Reporting on the Quality of Internal Audit Work
A model for reporting on the quality of internal audit work could be based on the following four elements: a quality assurance and improvement program, performance measures, review by external audit, and review by regulatory bodies.
Quality Assurance and Improvement Program
The “International Standards for the Professional Practice of Internal Auditing” issued by the Institute of Internal Auditors requires every internal audit function to operate a quality assurance program:
“The chief audit executive must develop and maintain a quality assurance and improvement program that covers all aspects of internal audit activity.”
A quality assurance and improvement program is designed to enable an evaluation of internal audit’s conformance with the Definition of Internal Auditing and the Standards, and an evaluation of whether internal auditors apply the Code of Ethics. The program also assesses the efficiency and effectiveness of internal audit and identifies opportunities for improvement.
This program should include both internal and external assessments. Internal assessments comprise: ongoing monitoring of the performance of the internal audit activity; and periodic reviews performed through self-assessment or by other persons within the organization with sufficient knowledge of internal audit practices.
External assessments must be conducted at least once every five years by a qualified, independent reviewer or review team from outside the organization. The chief audit executive must discuss with the board the need for more frequent external assessments; and the qualifications and independence of the external reviewer or review team, including any potential conflict of interest. The chief audit executive must communicate the results of the quality assurance and improvement program to senior management and the board.

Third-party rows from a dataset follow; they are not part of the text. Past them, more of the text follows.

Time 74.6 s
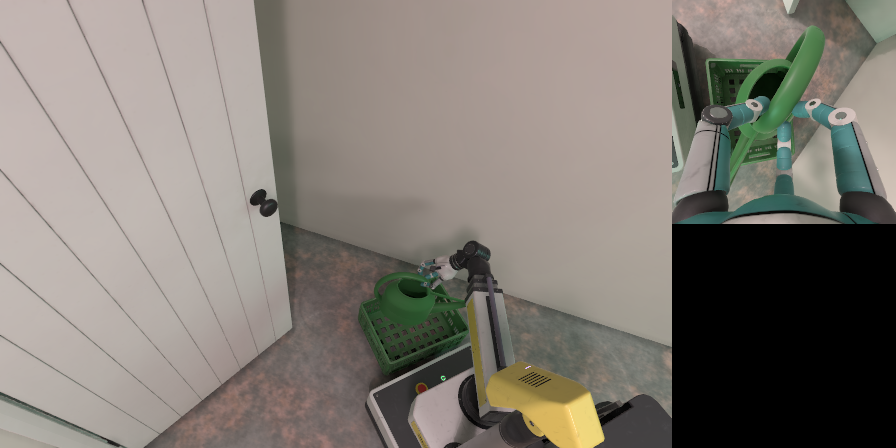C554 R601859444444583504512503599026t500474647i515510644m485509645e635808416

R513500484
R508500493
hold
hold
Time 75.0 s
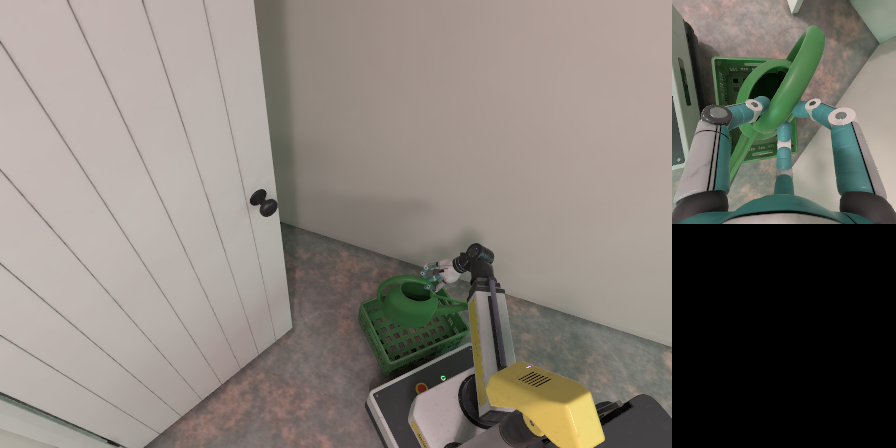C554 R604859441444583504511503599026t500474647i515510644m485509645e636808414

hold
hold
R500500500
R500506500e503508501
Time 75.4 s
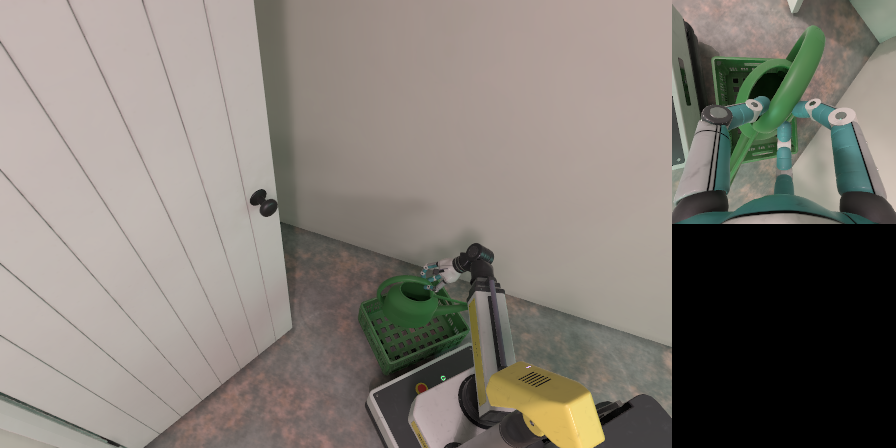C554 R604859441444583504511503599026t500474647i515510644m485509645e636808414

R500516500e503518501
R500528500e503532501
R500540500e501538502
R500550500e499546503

Best practice in internal auditing suggests that, like most business units in an organization, internal audit should have performance measures or key performance indicators (KPIs) in place to demonstrate its own level of performance. Best practice also suggests that performance measures need to be specific (clear and concise), measurable (quantifiable), achievable (practical and reasonable), relevant (to users), and timed (having a range or time limit). For more on this, see the case study.
Review by External Audit
As part of its annual external audit of an organization, the external auditors will usually assess the internal audit function on such matters as its organizational status, scope of function, technical competence, and due professional care exercised in its work.
Review by Regulatory Bodies
In many countries, regulatory bodies review the competency and work of internal audit as part of their periodic regulatory review of an organization. These are generally restricted to particular industry groups, for example financial institutions.

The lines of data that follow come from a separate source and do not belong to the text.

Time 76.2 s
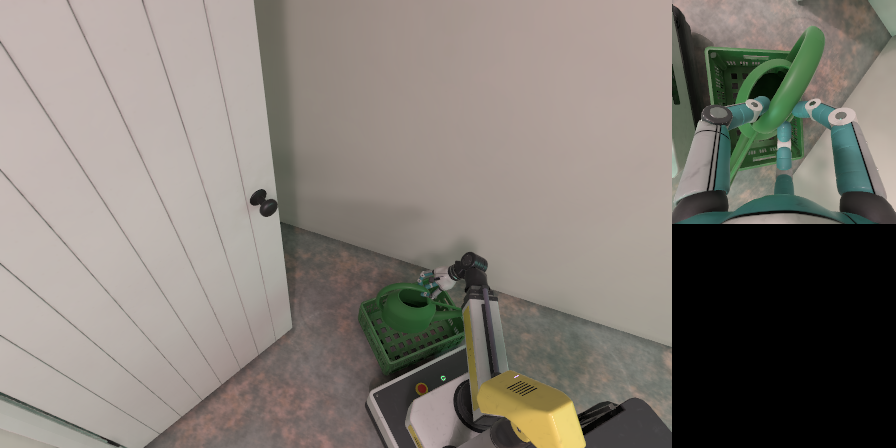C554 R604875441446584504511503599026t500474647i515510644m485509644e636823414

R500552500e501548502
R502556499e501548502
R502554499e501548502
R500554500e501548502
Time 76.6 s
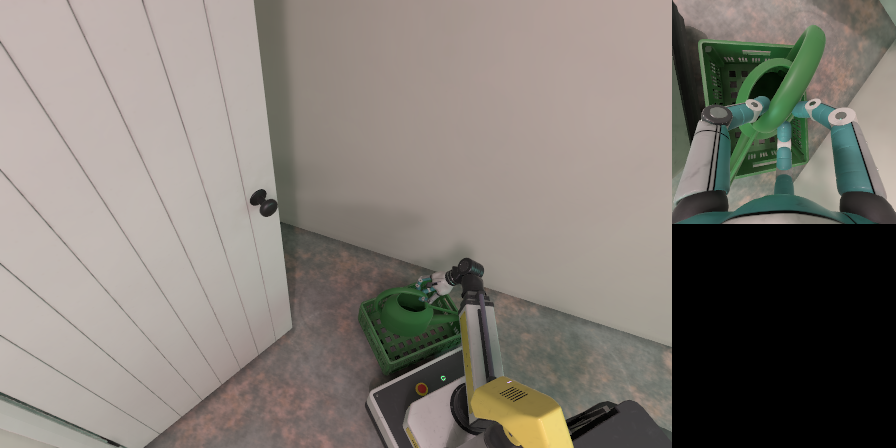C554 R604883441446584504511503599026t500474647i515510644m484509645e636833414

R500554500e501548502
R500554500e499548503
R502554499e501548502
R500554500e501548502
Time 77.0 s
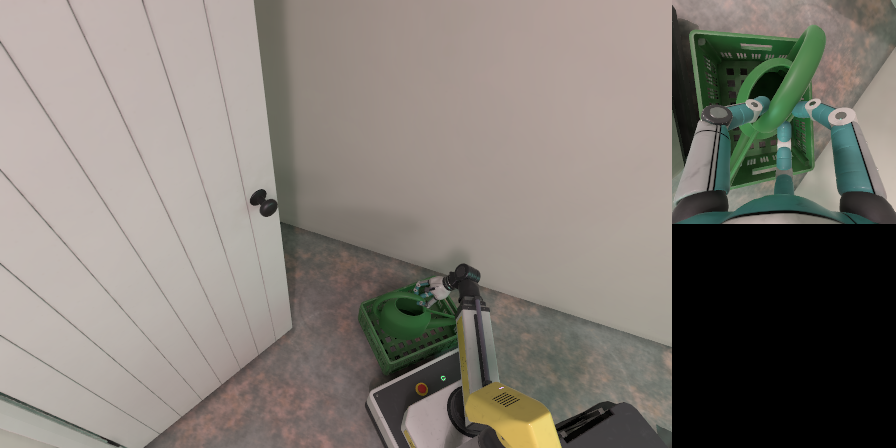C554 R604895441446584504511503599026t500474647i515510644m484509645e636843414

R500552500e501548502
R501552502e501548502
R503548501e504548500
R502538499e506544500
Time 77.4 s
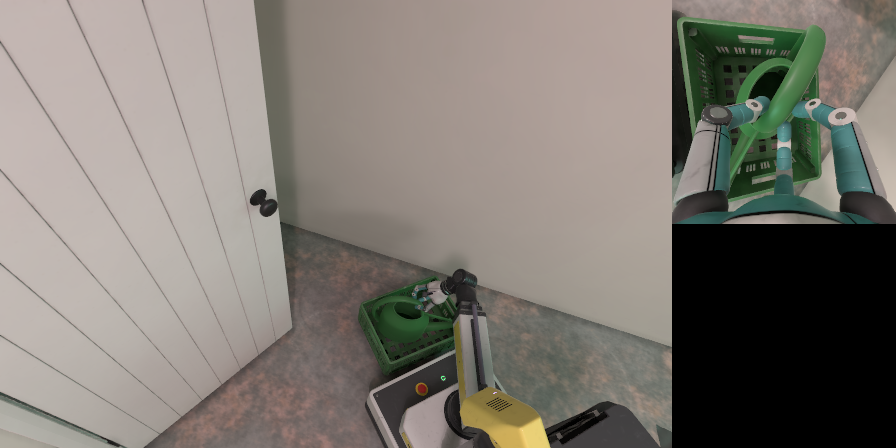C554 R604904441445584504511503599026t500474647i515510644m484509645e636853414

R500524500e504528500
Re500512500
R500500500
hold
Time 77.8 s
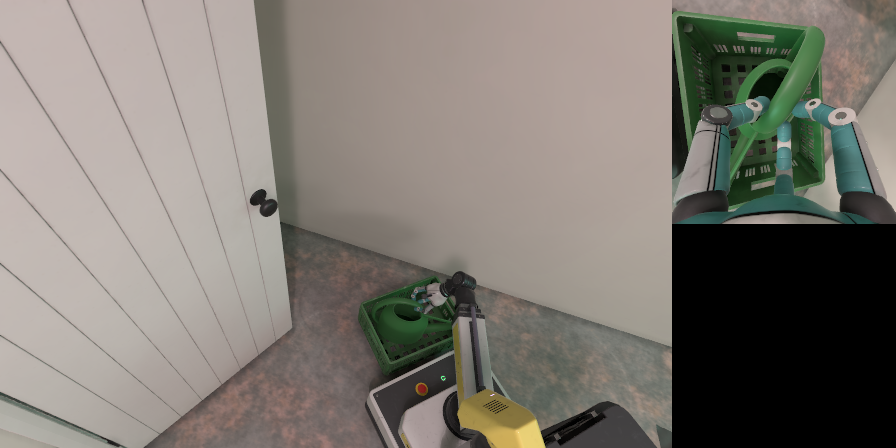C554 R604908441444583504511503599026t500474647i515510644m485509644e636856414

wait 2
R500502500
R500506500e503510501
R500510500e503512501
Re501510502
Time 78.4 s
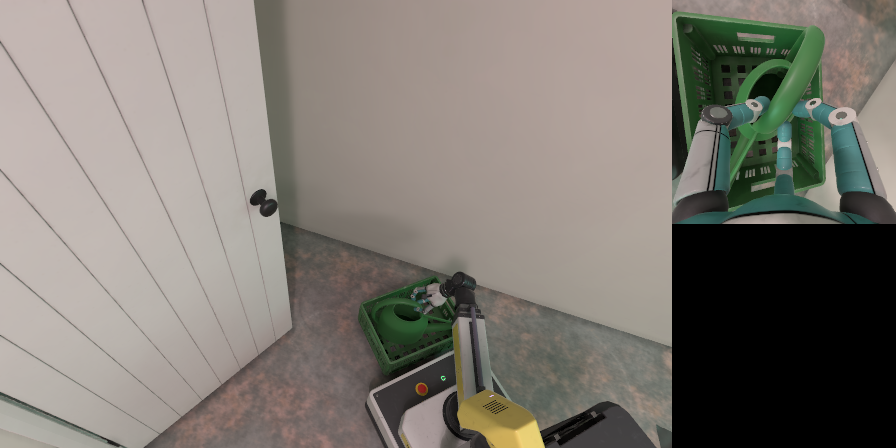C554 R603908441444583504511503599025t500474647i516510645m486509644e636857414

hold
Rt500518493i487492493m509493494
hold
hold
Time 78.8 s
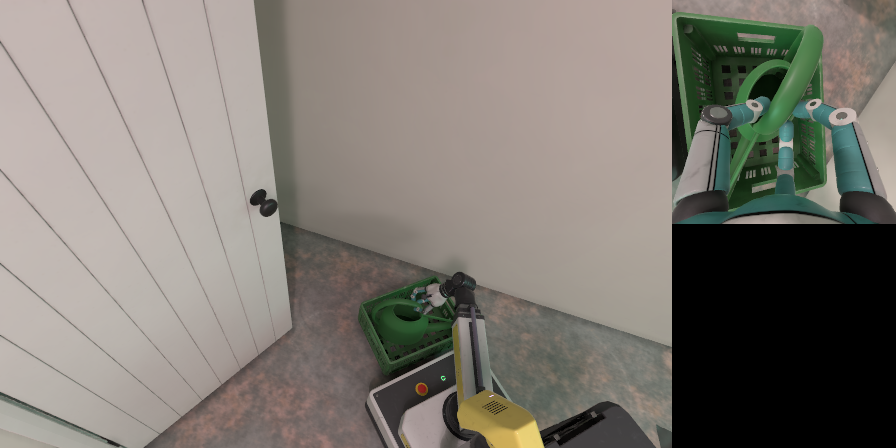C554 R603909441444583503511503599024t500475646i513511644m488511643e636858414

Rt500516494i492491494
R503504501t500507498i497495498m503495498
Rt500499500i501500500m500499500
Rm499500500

Measurement of the Internal Audit Function
The chief audit executive of an organization in Brisbane Australia was seeking ways to measure the work of his internal audit function. He knew that internal audit was doing a good job, but he did not have the evidence to prove it. In thinking how to address this problem, he designed KPIs against which his internal audit function could demonstrate its performance to the audit committee and the organization (Table 2). After all, internal audit assesses the performance of other areas of the organization, so why should it be exempt from having its own performance examined?
|Key performance indicator||Measure||Target||Frequency|
|1. Completion of Internal Audit Plan|
|1.1||Complete planned internal audits as per the approved Internal Audit Plan (subject to approved plan amendments)||% of planned internal audits completed within the financial year||95%||Annually|
|1.2||Complete special and ad hoc management-initiated internal audits and investigations in addition to scheduled internal audits (an allowance for this is contained in the Internal Audit Plan)||% of allowance utilized for unplanned ad hoc and management-initiated internal audits and investigations||95%||Annually|
|1.3||Approved Internal Audit Plan to be completed within the approved internal audit budget||% variance from approved budget for the financial year||5%||Annually|
|2. Implementation of internal audit recommendations|
|2.1||Internal audit recommendations accepted by management||% of recommendations accepted by management (subject to internal audit independence being maintained)||95%||Annually|
|2.2||Monitor the implementation status of internal audit recommendations by management and report outcomes to the audit committee||Updated status obtained from responsible managers and reported to the audit committee||Quarterly status reports delivered||Quarterly|
|3. Formal survey feedback|
|3.1||Results of customer feedback surveys following each internal audit||% of survey responses of good or better (averaged)||90%||Annually|
|3.2||Result of annual feedback survey of members of the audit committee||% of survey responses of good or better (averaged)||90%||Annually|
|4. Independent quality review of internal audit|
|4.1||Result of external quality assessment of internal audit in accordance with The International Standards for Professional Practice of Internal Auditing||Report issued detailing results of review||Consistent with better practice||Five-Yearly|
Source: National Australia Bank, with amendment.
The chief audit executive considered these to be the KPIs the audit committee would be interested in to provide an overall assessment of the work of internal audit, and when he asked the audit committee, they agreed. He discounted KPIs such as the number of internal audit recommendations, or the number of internal audit hours delivered, since these can be manipulated and would therefore have little credibility with the committee.